在社会各个案件的审理过程中可能不同的法律条文之间可以进行相应的转换利用,但这种情况还是应当根据具体的案件进行分析。所以本文重点探讨的问题是行政诉讼用合同法的哪些条款?在行政案件发生的最后处理阶段,是否具有相应的合同可以解决这类问题。

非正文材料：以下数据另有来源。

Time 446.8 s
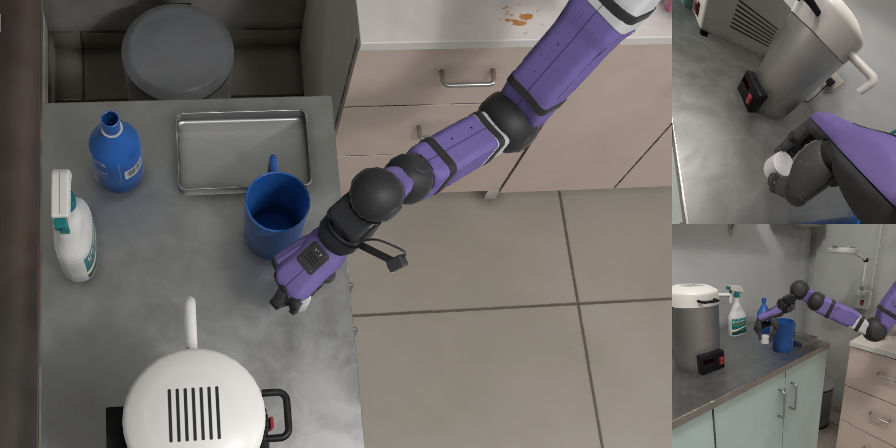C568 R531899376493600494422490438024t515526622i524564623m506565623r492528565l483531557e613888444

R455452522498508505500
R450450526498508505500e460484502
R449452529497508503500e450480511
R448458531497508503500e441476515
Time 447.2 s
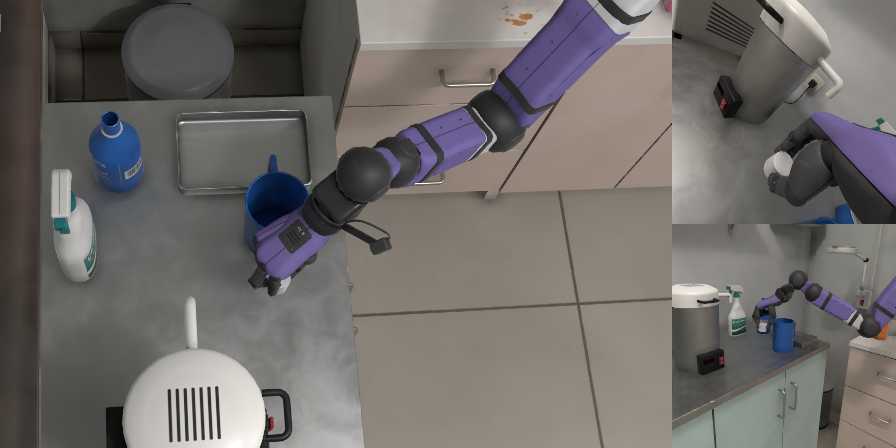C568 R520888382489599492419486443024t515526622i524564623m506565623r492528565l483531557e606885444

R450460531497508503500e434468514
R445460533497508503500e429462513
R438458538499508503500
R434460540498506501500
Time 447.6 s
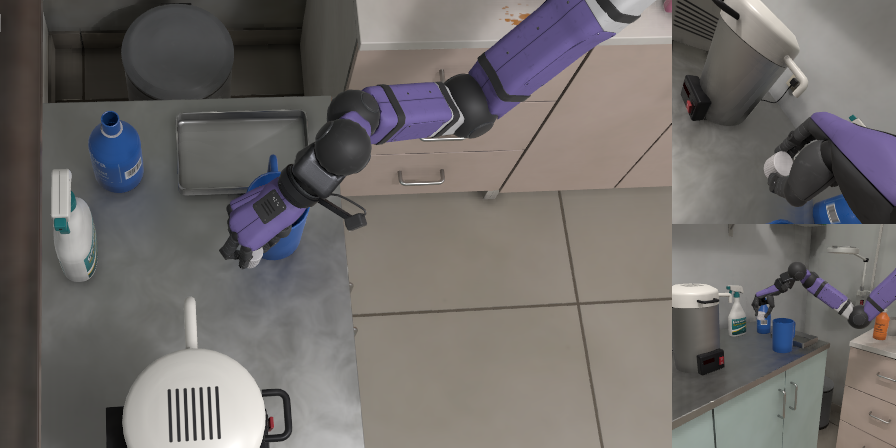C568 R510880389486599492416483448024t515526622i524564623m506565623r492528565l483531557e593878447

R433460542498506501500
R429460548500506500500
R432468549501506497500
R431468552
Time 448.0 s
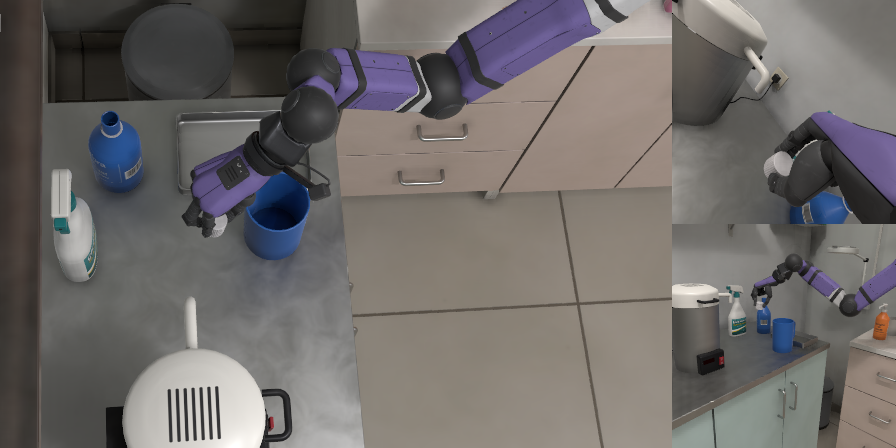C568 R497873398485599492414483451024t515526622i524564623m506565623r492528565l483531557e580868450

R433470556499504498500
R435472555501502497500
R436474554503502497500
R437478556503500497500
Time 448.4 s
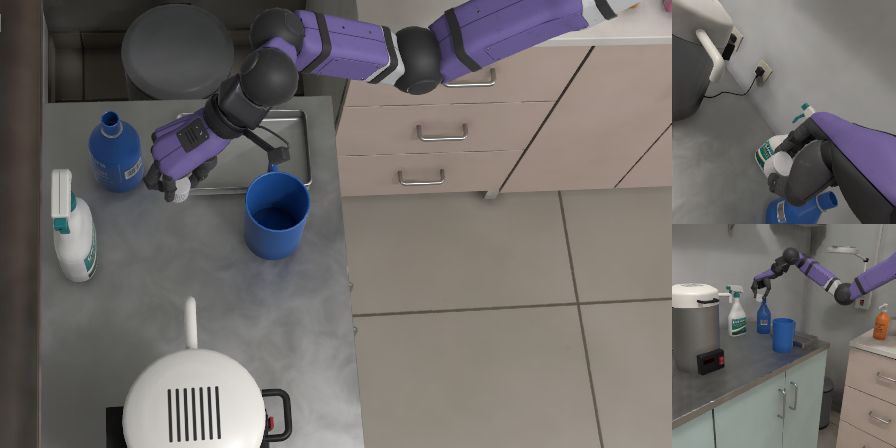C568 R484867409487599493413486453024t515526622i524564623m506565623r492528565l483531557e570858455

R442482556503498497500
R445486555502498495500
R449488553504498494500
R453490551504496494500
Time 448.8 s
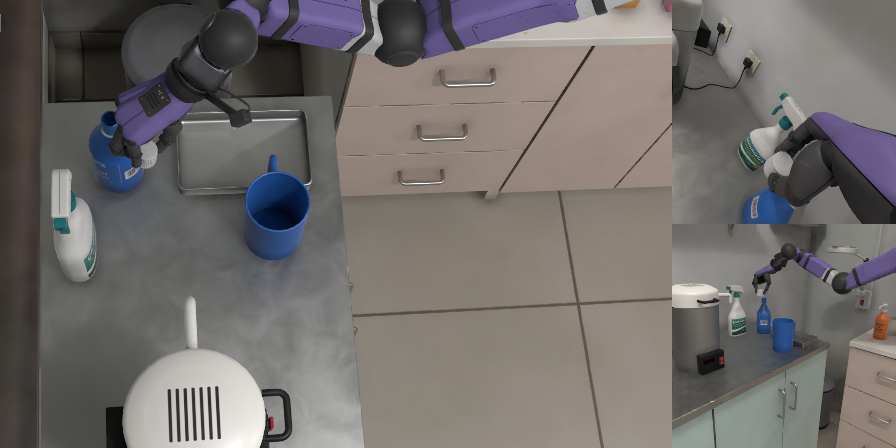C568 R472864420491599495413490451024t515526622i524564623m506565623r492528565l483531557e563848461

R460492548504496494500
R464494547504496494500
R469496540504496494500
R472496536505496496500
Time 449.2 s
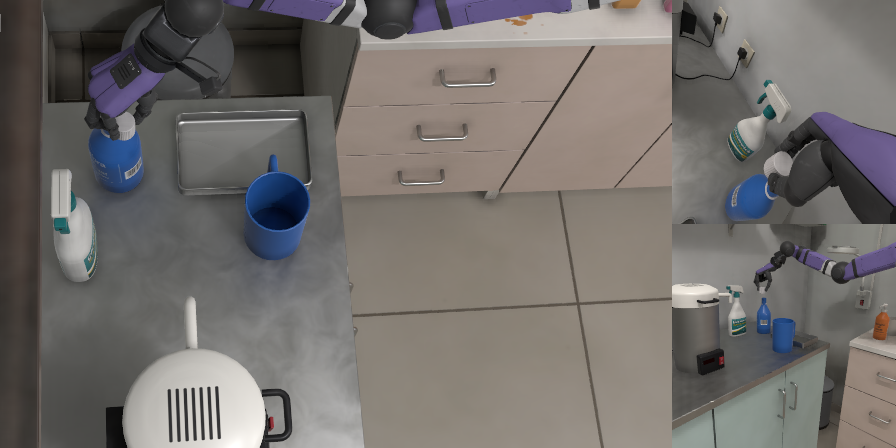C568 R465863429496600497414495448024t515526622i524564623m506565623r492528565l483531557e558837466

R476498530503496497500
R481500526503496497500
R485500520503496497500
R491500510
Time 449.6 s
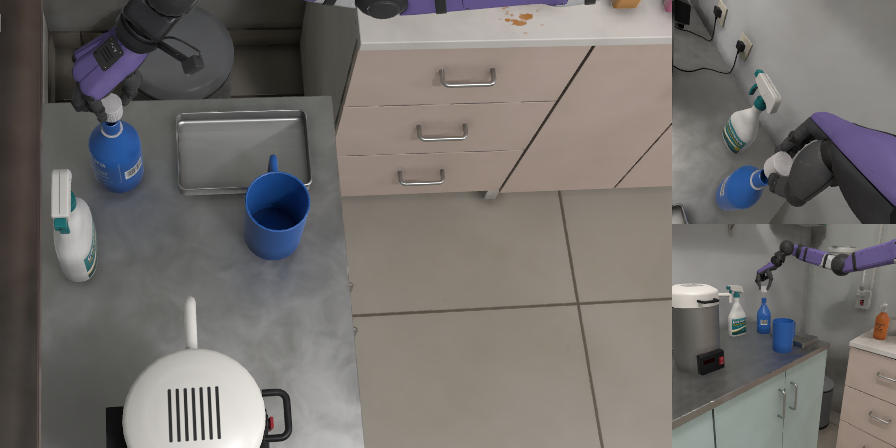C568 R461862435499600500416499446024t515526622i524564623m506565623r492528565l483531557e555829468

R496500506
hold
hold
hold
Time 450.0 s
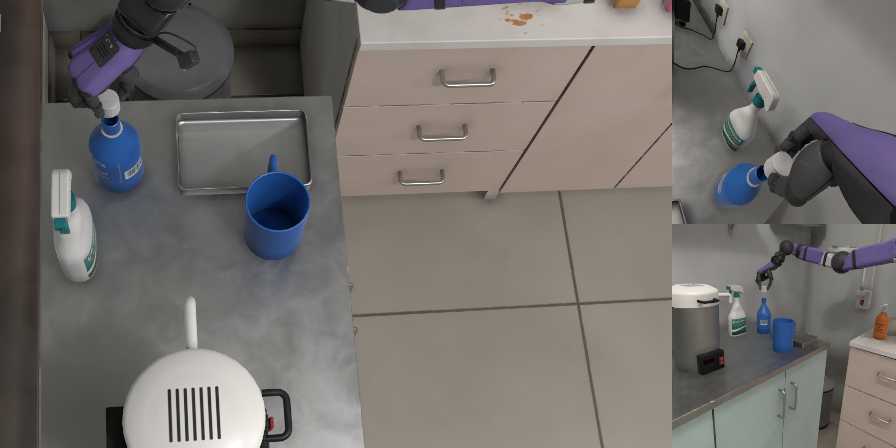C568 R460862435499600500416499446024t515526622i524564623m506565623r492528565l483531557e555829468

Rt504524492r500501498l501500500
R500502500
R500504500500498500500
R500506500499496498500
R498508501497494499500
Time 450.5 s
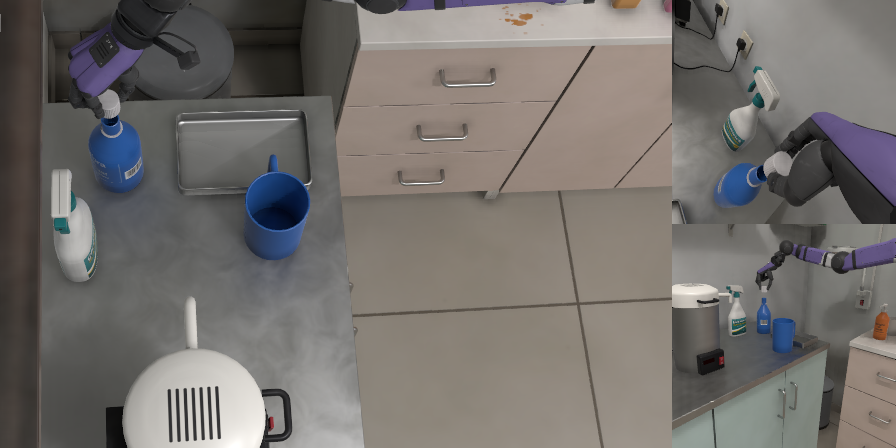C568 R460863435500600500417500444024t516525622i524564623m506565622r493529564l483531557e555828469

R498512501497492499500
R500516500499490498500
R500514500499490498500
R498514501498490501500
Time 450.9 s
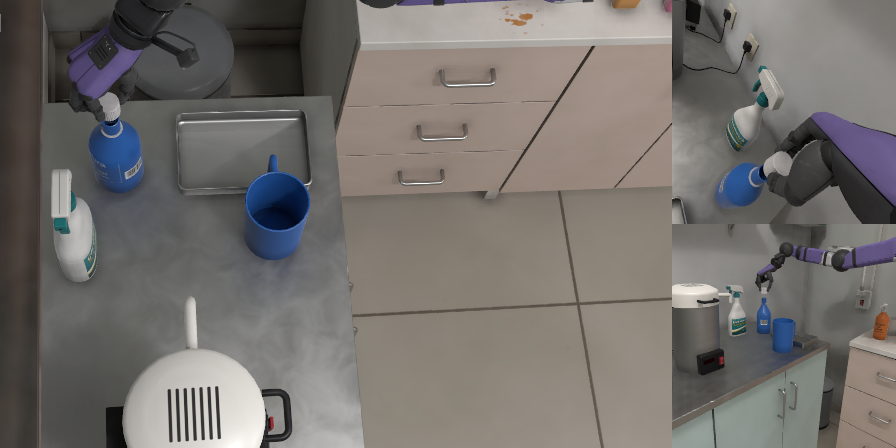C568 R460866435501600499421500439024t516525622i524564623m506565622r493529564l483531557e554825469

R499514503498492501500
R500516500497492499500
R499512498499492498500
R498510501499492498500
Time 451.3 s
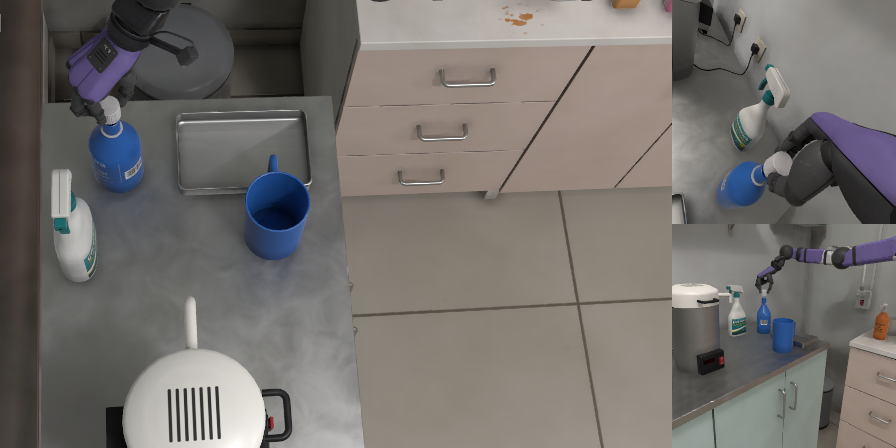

新《行政诉讼法》将“行政合同”纳入了司法审查的范围。法院应综合考虑合同主体、合同目标、合同内容和是否存在行政优益权来判断具体合同是否属于行政合同诉讼的受案范围,而不应局限于法律的列举规定。在现行法之下,行政机关不能就行政相对方不履行行政合同的行为提起行政诉讼,而第三人可针对行政合同提起撤销之诉或者变更之诉,但构建针对行政合同的公益诉讼制度颇为困难。对于行政合同有效性的审查应围绕行政机关订立行政行为的职权合法性、程序合法性和合同内容的合法性等要素进行,三者之顺位及其对行政合同效力的影响有所不同。行政合同诉讼不应成为解决行政合同纠纷的唯一机制,替代性纠纷解决机制不容忽视。
根据新《行政诉讼法》第12条第1款第11项,“认为行政机关不依法履行、未按照约定履行或者违法变更、解除政府特许经营协议、土地房屋征收补偿协议等协议的”可以提起行政诉讼。2015《司法解释》第11条则进一步明确行政合同诉讼的受案范围指向“行政机关为实现公共利益或者行政管理目标,在法定职责范围内,与公民、法人或者其他组织协商订立的具有行政法上权利义务内容的协议”,包括但不限于政府特许经营协议和土地房屋征收补偿协议。根据这一界定,纳入行政诉讼受案范围的行政合同需具备三个基本要件:第一,合同主体双方的恒定性;第二,以实现公共利益或者行政管理为目标;第三,以设定、变更或消灭行政法上权利义务为内容。此外,从司法实践看,判断行政机关作为一方主体签订的合同是否应受行政法规范的调整,法院还会考虑行政机关是否在合同中享有行政优益权。
依照上述四个标准,现行立法(包括法律、行政法规或规章)已经明确规定的行政合同有:(1)在法律层面上,有政府采购合同、土地承包经营协议、公务员聘任合同、纳税担保合同、强制执行协议、节能减排协议等;(2)在行政法规层面上,有全民所有制工业企业承包经营协议、全民所有制小型工业企业租赁经营协议、国有土地上房屋征收与补偿合同等;(3)在规章层面则更多,如教育委托培养合同、计划生育合同、关联企业间业务往来预约定价的税收管理协议、水权转让协议、租赁住房补贴协议或廉租住房租赁合同、基础设施和公用事业特许经营协议等。
此外,对于行政活动经常使用的各类目标责任书、行政奖励等作为替代行政处理手段的行政合同纠纷应否被纳入到行政诉讼的受案范围,实践中存在差异。较早的案例表明,法院倾向于将此作为民事法律关系来处理,晚近则出现了将其作为行政纠纷处理的案例。笔者认为,这类合同是行政机关以设立、变更或者消灭公法上法律关系为目的与相对人签订的,旨在实现行政管理目标,因而具有行政合同的典型特征,不应将其排除在行政诉讼受案范围之外。
根据以上问题的详细解释,我们可以确认行政诉讼用合同法的哪些条款?两者之间可能由于怎样的联系发生利用关系,所以这个问题还是需要结合具体的法律条文或者案件进行了解,所以希望以上内容能够提供给大家一些帮助。